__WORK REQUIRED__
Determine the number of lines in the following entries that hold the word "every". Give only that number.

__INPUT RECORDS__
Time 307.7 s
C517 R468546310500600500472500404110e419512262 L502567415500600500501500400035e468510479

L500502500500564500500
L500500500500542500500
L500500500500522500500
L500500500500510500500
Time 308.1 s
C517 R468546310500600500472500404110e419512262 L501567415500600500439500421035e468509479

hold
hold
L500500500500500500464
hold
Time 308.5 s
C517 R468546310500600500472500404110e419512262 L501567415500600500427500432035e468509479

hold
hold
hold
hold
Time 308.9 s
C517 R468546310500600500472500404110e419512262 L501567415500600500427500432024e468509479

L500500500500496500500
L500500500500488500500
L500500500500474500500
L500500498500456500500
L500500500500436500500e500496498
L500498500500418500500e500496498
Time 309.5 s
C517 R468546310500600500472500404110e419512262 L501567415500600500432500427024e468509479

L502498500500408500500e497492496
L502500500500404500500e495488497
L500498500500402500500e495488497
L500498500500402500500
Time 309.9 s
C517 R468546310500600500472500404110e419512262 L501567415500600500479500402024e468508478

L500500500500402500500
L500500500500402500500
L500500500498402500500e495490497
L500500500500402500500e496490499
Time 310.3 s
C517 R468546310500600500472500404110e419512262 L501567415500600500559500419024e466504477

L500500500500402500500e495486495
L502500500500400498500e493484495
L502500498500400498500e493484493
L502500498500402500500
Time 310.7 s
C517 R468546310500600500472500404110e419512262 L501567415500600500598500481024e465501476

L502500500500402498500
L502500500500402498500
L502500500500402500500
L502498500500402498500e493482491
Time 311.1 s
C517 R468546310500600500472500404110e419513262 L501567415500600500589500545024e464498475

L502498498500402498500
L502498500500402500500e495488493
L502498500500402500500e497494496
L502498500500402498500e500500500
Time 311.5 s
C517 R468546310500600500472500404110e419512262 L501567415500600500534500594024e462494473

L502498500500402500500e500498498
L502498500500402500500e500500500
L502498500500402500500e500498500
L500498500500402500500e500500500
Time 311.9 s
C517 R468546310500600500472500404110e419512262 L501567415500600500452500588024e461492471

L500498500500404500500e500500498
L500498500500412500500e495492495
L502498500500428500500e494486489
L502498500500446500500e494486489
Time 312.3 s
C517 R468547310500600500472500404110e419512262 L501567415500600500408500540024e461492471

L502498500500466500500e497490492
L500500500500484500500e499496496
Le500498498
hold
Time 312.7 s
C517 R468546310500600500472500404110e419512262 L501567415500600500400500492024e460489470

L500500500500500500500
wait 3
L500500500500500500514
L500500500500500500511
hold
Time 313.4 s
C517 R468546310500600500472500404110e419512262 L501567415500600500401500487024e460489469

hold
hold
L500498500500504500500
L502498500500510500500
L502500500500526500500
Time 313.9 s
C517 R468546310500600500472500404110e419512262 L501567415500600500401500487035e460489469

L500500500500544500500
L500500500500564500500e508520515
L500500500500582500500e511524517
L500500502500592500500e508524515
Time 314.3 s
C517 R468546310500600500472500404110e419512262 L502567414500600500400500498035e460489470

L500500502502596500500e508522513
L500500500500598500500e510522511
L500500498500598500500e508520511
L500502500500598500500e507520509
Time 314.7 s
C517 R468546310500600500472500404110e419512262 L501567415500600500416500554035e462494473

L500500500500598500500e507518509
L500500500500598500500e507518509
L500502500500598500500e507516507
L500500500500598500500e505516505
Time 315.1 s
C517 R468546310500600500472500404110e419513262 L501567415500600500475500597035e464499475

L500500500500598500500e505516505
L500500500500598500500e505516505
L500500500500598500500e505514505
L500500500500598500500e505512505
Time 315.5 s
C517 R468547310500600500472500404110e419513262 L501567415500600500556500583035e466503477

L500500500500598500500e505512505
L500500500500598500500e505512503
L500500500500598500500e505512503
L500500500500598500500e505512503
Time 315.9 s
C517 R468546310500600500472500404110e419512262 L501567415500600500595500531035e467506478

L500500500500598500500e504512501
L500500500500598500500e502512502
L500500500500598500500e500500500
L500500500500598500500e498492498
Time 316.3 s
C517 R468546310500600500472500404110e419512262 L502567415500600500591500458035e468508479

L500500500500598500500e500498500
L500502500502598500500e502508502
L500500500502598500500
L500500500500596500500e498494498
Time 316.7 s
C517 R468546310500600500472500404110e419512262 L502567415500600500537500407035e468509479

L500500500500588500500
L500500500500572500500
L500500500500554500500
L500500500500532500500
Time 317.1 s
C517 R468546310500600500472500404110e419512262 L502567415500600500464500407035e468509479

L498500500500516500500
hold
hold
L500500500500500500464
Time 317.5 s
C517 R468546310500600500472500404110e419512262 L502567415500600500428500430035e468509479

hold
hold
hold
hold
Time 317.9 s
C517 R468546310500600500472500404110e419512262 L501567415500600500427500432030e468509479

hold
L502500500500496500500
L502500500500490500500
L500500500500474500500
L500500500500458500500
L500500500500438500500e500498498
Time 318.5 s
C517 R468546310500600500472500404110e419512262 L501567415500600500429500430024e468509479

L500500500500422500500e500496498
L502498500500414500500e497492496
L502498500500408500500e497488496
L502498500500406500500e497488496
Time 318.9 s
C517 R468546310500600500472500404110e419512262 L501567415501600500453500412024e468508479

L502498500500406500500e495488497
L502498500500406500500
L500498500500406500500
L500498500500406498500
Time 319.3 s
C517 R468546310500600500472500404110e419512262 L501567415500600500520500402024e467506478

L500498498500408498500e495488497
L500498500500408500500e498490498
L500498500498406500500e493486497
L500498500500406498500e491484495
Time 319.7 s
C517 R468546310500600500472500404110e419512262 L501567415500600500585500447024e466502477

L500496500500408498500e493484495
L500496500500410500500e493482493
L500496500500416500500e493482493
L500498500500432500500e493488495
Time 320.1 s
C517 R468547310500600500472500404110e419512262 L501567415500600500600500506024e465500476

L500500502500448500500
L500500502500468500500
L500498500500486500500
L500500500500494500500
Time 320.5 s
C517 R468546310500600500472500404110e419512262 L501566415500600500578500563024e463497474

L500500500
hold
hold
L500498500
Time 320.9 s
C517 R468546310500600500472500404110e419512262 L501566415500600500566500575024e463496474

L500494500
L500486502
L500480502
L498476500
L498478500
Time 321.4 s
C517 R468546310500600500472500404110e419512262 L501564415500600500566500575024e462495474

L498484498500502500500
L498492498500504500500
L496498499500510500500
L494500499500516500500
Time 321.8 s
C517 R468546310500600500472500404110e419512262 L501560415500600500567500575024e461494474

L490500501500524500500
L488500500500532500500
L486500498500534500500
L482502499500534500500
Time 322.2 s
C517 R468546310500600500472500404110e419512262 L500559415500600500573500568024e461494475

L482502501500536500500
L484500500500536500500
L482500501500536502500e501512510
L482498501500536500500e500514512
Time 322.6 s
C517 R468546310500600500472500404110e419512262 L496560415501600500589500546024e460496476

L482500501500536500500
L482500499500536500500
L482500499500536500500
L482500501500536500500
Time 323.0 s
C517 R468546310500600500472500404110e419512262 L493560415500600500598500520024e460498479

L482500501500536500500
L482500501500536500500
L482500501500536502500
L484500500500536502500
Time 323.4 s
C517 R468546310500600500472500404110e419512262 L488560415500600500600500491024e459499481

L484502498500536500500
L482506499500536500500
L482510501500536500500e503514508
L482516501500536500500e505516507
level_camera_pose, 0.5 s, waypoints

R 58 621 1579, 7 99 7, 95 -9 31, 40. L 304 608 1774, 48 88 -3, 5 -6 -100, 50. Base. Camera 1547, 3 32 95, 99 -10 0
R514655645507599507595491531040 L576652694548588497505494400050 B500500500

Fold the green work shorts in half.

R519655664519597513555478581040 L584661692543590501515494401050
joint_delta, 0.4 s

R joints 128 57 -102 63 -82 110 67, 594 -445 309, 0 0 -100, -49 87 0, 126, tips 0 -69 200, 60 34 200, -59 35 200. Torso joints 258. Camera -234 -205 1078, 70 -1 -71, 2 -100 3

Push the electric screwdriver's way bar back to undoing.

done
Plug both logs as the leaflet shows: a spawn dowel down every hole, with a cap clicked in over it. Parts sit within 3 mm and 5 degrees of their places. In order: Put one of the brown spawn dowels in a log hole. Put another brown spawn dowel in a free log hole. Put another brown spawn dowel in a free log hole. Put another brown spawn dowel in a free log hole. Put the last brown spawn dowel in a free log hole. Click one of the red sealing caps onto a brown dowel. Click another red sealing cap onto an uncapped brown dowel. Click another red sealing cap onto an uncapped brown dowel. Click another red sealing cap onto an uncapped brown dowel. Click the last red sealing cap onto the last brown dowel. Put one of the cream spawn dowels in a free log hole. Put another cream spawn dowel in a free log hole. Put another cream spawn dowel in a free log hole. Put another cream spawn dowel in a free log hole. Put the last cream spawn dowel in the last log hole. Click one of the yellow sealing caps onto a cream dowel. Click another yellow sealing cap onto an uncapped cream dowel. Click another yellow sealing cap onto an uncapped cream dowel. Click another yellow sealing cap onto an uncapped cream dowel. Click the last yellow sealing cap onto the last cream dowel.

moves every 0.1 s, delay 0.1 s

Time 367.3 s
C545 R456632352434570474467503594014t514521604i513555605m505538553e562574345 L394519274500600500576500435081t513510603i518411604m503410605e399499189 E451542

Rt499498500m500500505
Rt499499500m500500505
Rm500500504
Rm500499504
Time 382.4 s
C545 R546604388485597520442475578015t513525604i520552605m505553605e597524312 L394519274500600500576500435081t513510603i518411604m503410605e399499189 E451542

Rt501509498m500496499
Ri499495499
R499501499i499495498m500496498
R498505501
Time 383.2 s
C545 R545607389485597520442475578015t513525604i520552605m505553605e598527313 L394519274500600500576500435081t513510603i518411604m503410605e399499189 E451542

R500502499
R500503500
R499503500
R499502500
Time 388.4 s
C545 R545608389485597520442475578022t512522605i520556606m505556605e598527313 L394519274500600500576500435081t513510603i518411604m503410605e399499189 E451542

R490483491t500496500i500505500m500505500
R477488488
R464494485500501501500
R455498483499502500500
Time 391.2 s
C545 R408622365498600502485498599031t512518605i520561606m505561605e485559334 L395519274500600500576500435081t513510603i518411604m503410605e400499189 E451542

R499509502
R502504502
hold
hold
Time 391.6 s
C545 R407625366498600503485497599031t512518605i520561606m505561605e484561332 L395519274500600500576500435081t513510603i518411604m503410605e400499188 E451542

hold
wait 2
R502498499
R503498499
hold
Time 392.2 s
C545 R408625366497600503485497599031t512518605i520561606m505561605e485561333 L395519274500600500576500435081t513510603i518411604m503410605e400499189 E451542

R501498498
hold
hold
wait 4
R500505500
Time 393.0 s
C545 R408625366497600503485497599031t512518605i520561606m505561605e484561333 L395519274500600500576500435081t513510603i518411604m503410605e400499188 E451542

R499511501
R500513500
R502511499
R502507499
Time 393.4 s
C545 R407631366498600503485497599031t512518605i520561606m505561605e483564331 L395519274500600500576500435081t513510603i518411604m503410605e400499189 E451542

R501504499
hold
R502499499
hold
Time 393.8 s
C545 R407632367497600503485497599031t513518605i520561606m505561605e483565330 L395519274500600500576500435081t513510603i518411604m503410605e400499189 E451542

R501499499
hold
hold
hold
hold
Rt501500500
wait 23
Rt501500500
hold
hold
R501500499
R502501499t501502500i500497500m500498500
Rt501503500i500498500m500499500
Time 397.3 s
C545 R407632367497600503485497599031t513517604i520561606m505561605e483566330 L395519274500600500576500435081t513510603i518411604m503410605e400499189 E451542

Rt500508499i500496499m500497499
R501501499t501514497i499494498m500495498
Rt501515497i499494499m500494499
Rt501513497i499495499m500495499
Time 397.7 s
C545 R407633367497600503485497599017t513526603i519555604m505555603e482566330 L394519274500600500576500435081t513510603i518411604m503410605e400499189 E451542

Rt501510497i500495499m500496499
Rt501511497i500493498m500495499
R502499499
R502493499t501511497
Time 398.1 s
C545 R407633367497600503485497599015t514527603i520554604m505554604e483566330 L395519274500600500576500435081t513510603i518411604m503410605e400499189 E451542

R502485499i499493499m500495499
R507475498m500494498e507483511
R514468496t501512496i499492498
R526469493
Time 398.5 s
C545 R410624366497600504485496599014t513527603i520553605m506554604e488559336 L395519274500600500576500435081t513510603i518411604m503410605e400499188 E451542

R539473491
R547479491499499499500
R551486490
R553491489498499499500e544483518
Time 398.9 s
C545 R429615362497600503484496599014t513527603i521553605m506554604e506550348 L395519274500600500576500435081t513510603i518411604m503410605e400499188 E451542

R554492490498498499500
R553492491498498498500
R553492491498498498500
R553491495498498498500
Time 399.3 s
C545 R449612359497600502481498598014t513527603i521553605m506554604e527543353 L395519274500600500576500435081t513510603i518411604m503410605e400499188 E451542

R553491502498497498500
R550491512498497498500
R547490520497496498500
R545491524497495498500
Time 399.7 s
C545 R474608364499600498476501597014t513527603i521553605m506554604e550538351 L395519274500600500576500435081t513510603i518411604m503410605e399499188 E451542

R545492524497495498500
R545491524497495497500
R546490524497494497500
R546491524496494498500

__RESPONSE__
2